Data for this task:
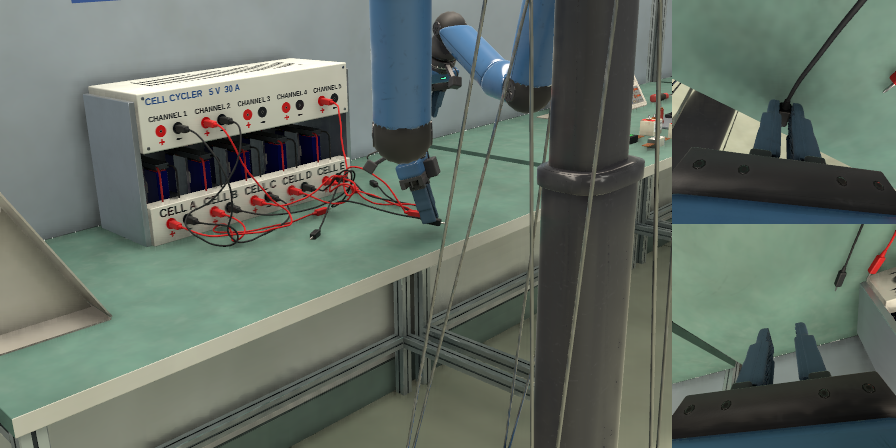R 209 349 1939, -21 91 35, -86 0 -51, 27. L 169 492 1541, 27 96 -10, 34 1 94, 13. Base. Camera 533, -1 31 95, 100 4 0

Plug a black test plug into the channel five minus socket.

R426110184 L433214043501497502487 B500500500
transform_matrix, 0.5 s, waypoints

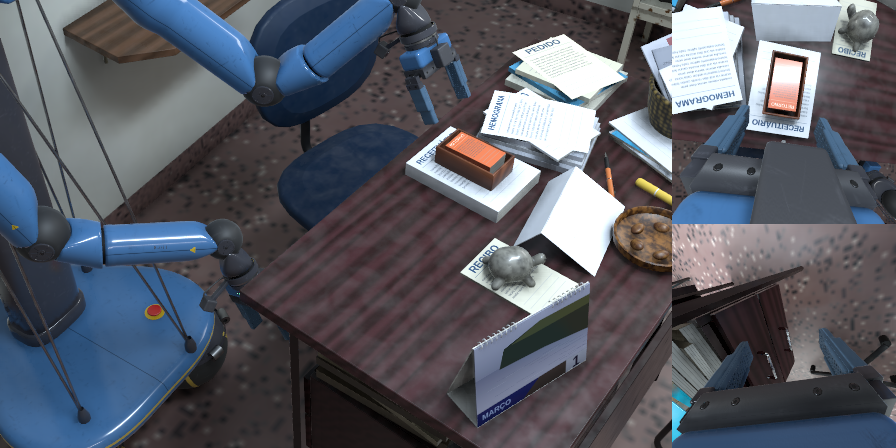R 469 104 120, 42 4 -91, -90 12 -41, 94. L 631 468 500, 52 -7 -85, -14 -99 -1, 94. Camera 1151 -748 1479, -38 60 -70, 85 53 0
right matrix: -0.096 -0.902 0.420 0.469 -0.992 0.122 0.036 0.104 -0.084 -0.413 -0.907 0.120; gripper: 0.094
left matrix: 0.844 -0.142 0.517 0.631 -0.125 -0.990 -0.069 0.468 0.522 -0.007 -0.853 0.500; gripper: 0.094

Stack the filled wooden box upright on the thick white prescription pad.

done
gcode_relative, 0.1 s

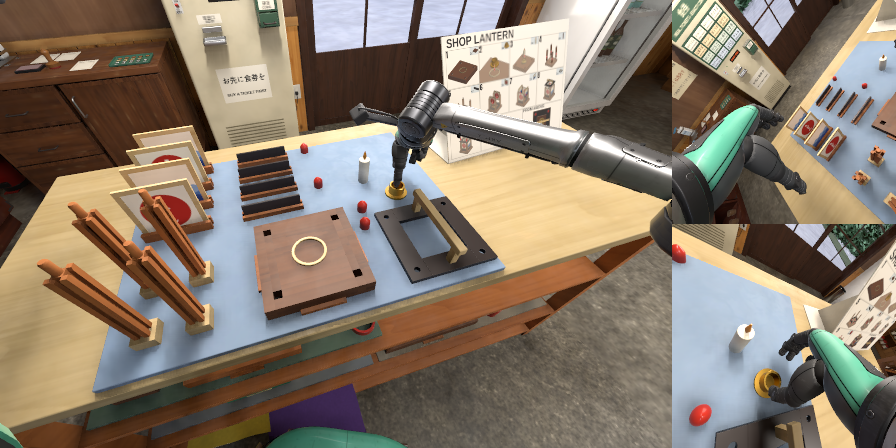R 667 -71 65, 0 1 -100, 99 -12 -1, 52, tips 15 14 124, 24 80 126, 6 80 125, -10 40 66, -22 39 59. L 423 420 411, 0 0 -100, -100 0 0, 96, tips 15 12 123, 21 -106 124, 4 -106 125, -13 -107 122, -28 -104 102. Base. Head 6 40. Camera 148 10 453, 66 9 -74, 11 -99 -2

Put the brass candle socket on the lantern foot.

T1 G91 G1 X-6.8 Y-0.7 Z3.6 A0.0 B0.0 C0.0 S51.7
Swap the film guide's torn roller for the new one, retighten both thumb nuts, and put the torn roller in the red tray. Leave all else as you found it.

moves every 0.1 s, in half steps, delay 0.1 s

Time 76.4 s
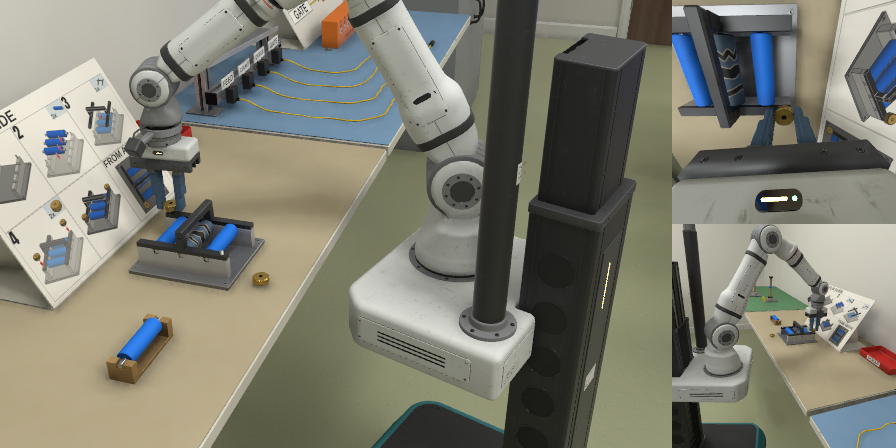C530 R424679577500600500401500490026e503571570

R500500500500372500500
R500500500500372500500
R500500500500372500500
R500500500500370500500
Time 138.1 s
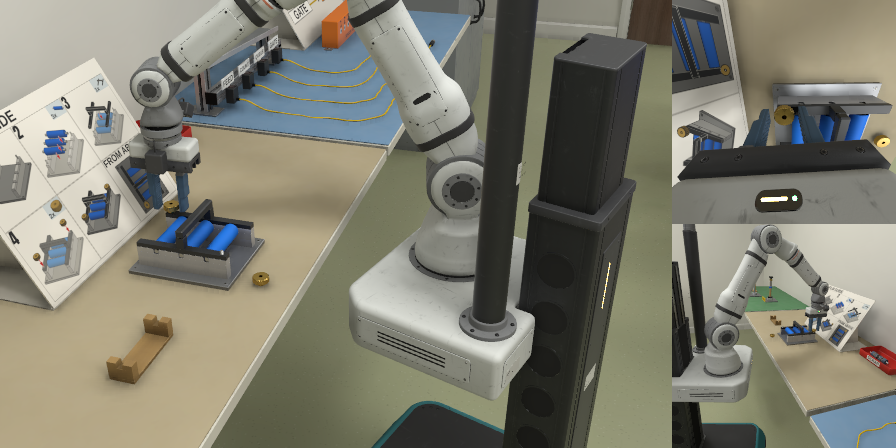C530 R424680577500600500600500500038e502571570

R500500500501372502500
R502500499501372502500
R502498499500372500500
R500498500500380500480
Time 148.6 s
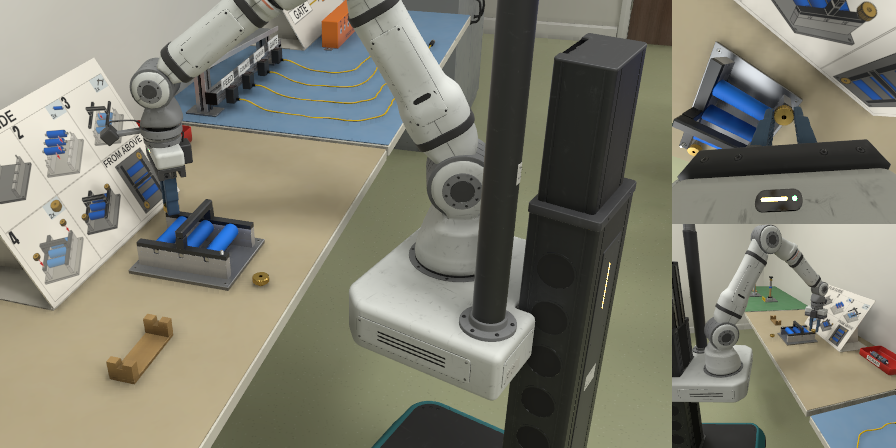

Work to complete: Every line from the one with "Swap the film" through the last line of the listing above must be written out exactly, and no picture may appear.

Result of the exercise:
Swap the film guide's torn roller for the new one, retighten both thumb nuts, and put the torn roller in the red tray. Leave all else as you found it.

moves every 0.1 s, in half steps, delay 0.1 s

Time 76.4 s
C530 R424679577500600500401500490026e503571570

R500500500500372500500
R500500500500372500500
R500500500500372500500
R500500500500370500500
Time 138.1 s
C530 R424680577500600500600500500038e502571570

R500500500501372502500
R502500499501372502500
R502498499500372500500
R500498500500380500480
Time 148.6 s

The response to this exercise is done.